JBO Talks Candidly With RatDog Guitarist Mark Karan | JamBandsOnline.com

JBO Talks Candidly With RatDog Guitarist Mark Karan

September 28, 2009
By

Mark Karan

Article By Charlie Walker

Mark Karan truly has Walked Through the Fire – and emerged on the other side stronger than ever. He’s energetically keeping a blistering schedule of promoting new album, Walk Through Fire, with a rich mix of original tunes and tribute-filled covers, while on the road with RatDog, his musical home for the past 11 years. And don’t forget about Mark’s own band, Jemimah Puddleduck.

He’s been a musician for 30 years and he first connected with the Grateful Dead family when he brought his axe to join The Other Ones and has been on the roller-coaster ride since.

But his interest in music began long before then.
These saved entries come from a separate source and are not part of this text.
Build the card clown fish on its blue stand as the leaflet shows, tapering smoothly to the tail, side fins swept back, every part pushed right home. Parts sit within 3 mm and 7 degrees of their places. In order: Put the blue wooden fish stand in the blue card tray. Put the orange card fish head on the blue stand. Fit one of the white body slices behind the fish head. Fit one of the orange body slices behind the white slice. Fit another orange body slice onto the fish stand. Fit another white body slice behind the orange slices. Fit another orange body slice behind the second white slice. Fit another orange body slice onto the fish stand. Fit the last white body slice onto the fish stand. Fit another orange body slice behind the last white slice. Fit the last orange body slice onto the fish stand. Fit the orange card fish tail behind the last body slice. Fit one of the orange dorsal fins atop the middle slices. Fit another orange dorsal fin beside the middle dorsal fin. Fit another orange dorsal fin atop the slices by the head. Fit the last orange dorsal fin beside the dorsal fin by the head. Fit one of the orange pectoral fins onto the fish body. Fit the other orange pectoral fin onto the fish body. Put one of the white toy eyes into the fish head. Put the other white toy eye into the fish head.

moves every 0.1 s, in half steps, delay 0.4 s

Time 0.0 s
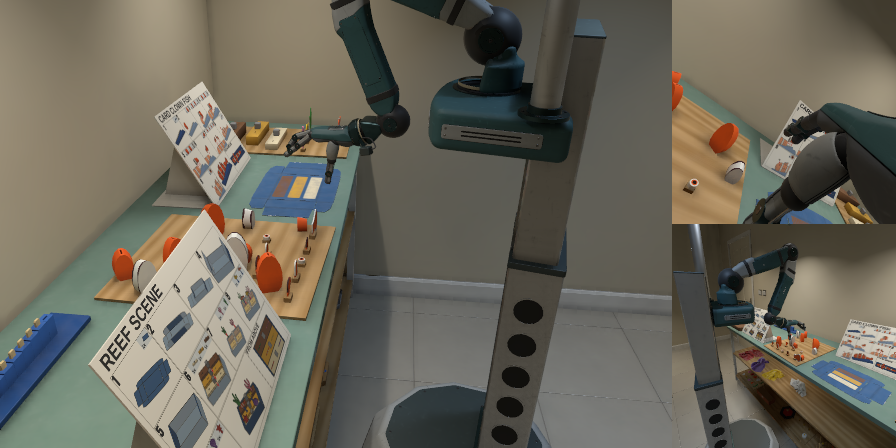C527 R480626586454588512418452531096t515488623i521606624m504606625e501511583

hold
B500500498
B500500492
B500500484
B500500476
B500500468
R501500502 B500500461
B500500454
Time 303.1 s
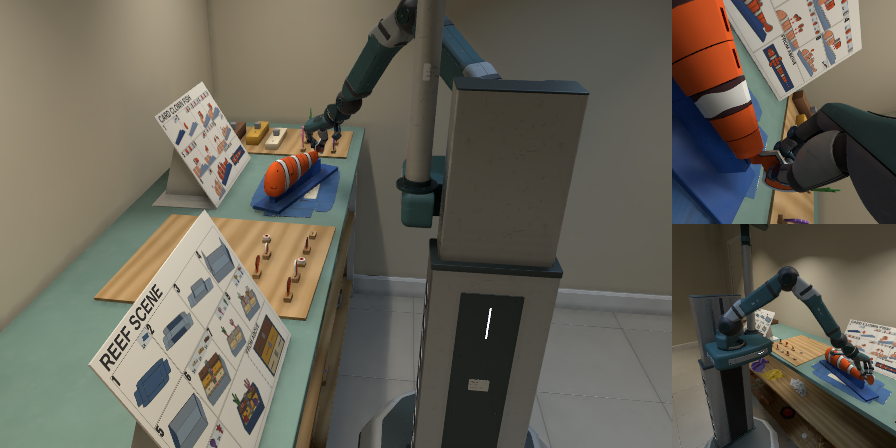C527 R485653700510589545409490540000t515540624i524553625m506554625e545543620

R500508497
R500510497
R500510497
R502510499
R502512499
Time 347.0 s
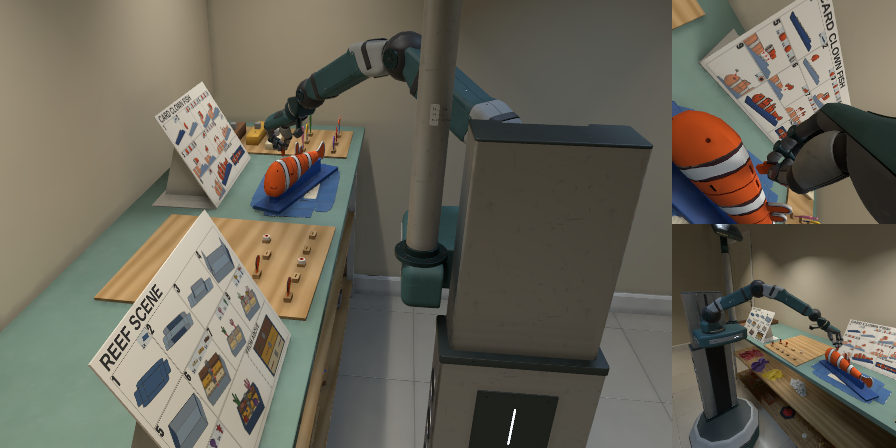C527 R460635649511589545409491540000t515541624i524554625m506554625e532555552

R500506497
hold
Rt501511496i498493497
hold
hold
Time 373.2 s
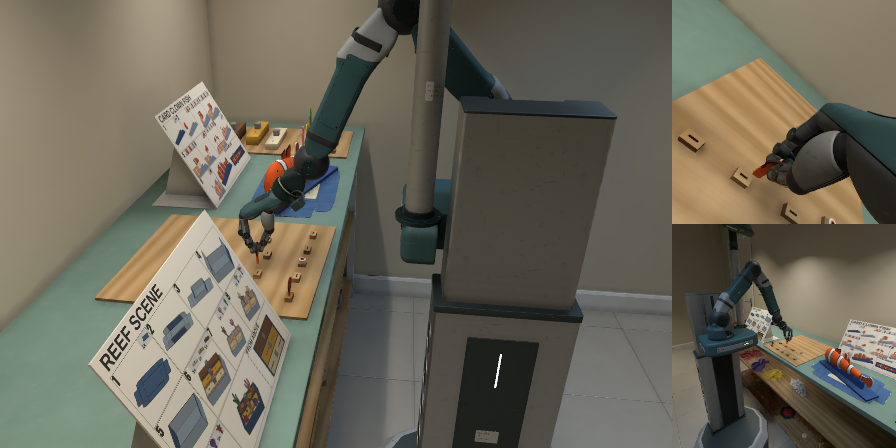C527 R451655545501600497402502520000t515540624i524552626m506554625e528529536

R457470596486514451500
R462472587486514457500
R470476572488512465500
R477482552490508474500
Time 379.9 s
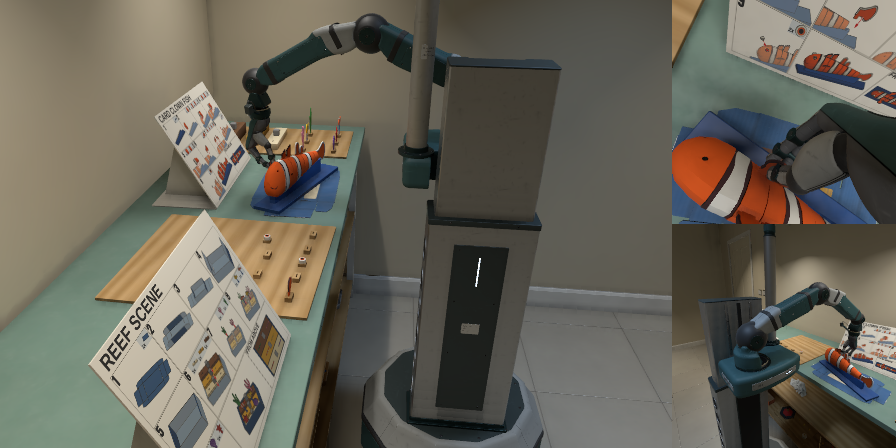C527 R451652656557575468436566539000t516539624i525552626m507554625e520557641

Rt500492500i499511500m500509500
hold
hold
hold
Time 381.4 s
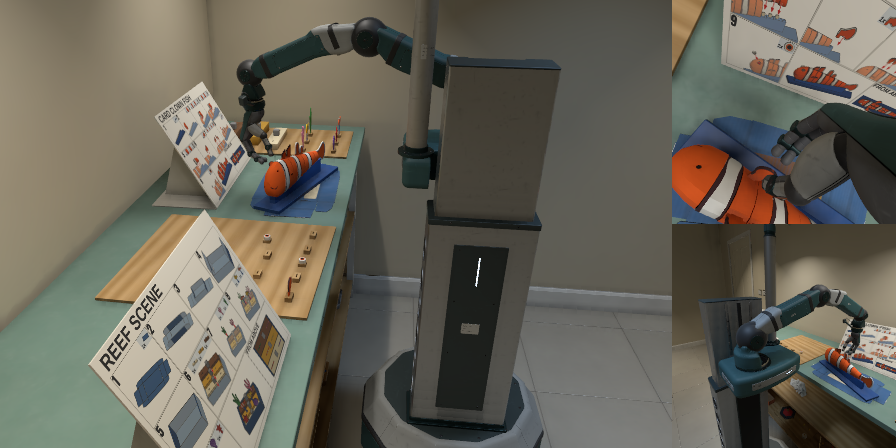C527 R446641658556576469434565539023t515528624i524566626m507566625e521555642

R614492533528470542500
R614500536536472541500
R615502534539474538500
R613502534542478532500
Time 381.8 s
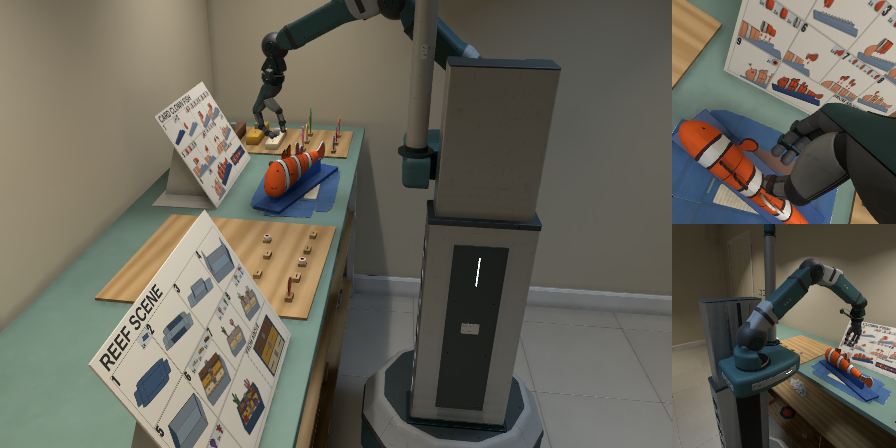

In fact, he’s yet another talented and driven musician inspired at the beginning by seeing The Beatles on Ed Sullivan’s show back in the 1960s.

Here, Mark waxes philosophical, and displays his wit and wisdom and insights with skill matched only by his guitar prowess.

He shares his thought on how the album came about, his battle against cancer, being a part of RatDog, Jerry Garcia’s legacy and even the jamband scene as a whole, in this interview with Jam Bands Online writer Charlie Walker.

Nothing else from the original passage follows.